= Angela Zito =

American anthropologist and historian

Angela Zito is an American anthropologist and historian whose work focuses on the dialectics of social life in China, and the relationship between religion and media. Currently, she is an associate professor of anthropology and religious studies at New York University. and the co-founder and co-director of NYU's Center for Religion and Media, At NYU, she also organizes, with Zhang Zhen, the Reel China at NYU Film Biennial.

Zito was a founding member of the journal Positions: Asia Critique (Duke University Press) and remains on its editorial board. She directed the ethnographic film Writing in Water (2012), which explores the role of calligraphy in modern China.

== Education and early life ==
Zito was born in Johnstown, Pennsylvania, and received her Ph.D. from the University of Chicago in 1989.

==Books==

Zito is the editor of the 1994 book Body, Subject, and Power in China. In this book, writers approach the study of China from a theoretical and contemporary critical framework.

In 1997, Angela Zito wrote Of Body and Brush: Grand Sacrifice as Text/Performance in 18th Century China. This book changed the study of imperial ritual life, taking it seriously as a meaningful basis for the politics of the empire. It appeared in translation in Peking University Press's series on Anthropology and History as Shenti yu bi: 18shiji zhongguo zuowei wenben/biaoyan de Dasi. 身体与笔: 18世纪中国为文本/表演的大祀 translated by Li Jin 李晋.

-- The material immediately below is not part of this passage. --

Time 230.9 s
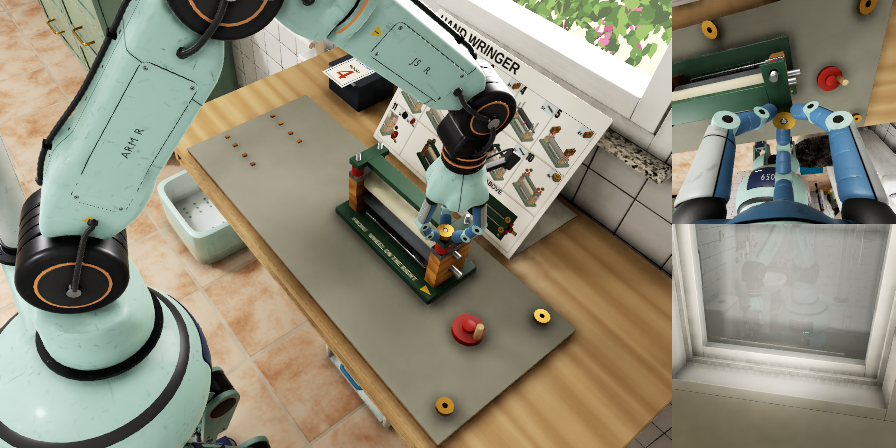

In 2015, she co-edited the book DV-Made China: Digital Subjects and Social Transformations after Independent Film, which address different types of documentary filmmaking in China.

== Awards and honors ==
In 1991–92, Zito was awarded the National Committee for Communication with the People's Republic of China post-doctoral fellowship by the National Academy of Sciences. Zito received the Henry R. Luce Foundation initiative on Religion and International Affairs grant for September 2011-May 2014. In 2013, she was a recipient of NYU's Arts and Sciences Golden Dozen Teaching Awards for her professorial work at the university.